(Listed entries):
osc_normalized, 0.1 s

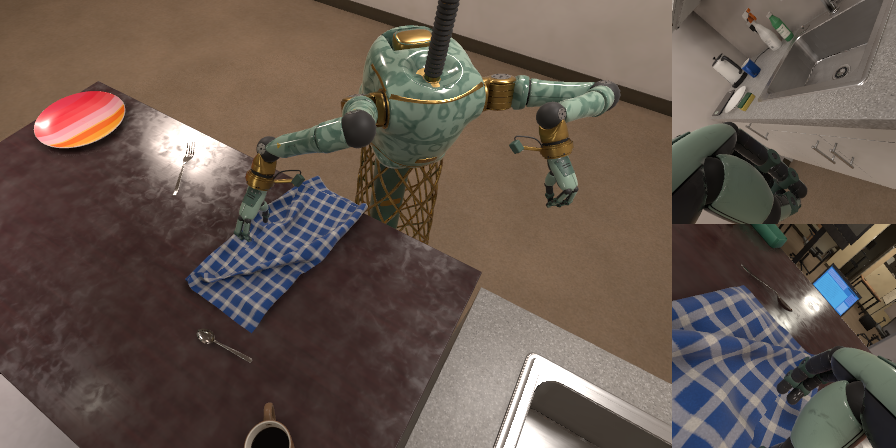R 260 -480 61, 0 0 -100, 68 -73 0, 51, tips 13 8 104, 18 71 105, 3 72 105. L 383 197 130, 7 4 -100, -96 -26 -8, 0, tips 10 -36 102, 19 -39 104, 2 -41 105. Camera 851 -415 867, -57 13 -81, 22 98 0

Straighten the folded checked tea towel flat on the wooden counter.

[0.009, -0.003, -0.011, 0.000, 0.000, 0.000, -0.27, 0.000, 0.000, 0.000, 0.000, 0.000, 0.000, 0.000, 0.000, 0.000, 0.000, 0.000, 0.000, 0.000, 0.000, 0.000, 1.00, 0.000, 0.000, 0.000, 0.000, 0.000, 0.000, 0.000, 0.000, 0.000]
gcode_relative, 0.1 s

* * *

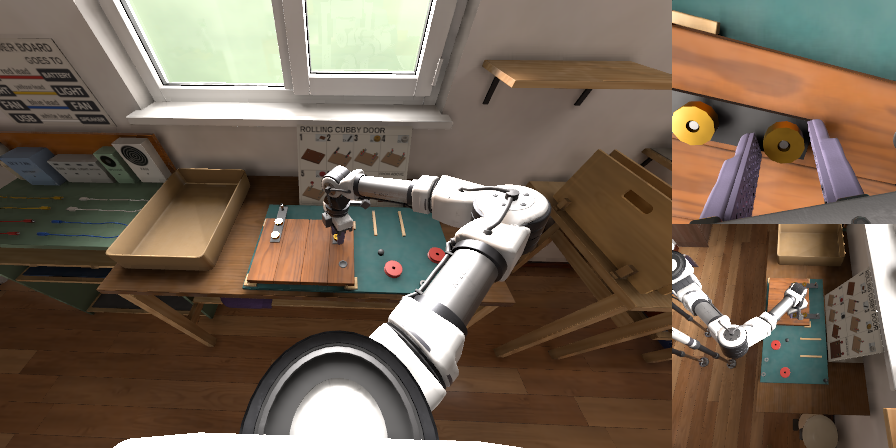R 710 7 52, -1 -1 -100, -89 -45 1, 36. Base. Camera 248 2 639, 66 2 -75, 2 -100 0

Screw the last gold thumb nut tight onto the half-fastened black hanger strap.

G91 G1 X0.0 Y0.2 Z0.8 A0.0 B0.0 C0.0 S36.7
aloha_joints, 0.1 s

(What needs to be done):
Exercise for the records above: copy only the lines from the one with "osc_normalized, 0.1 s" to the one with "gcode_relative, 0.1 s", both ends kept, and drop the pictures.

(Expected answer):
osc_normalized, 0.1 s

R 260 -480 61, 0 0 -100, 68 -73 0, 51, tips 13 8 104, 18 71 105, 3 72 105. L 383 197 130, 7 4 -100, -96 -26 -8, 0, tips 10 -36 102, 19 -39 104, 2 -41 105. Camera 851 -415 867, -57 13 -81, 22 98 0

Straighten the folded checked tea towel flat on the wooden counter.

[0.009, -0.003, -0.011, 0.000, 0.000, 0.000, -0.27, 0.000, 0.000, 0.000, 0.000, 0.000, 0.000, 0.000, 0.000, 0.000, 0.000, 0.000, 0.000, 0.000, 0.000, 0.000, 1.00, 0.000, 0.000, 0.000, 0.000, 0.000, 0.000, 0.000, 0.000, 0.000]
gcode_relative, 0.1 s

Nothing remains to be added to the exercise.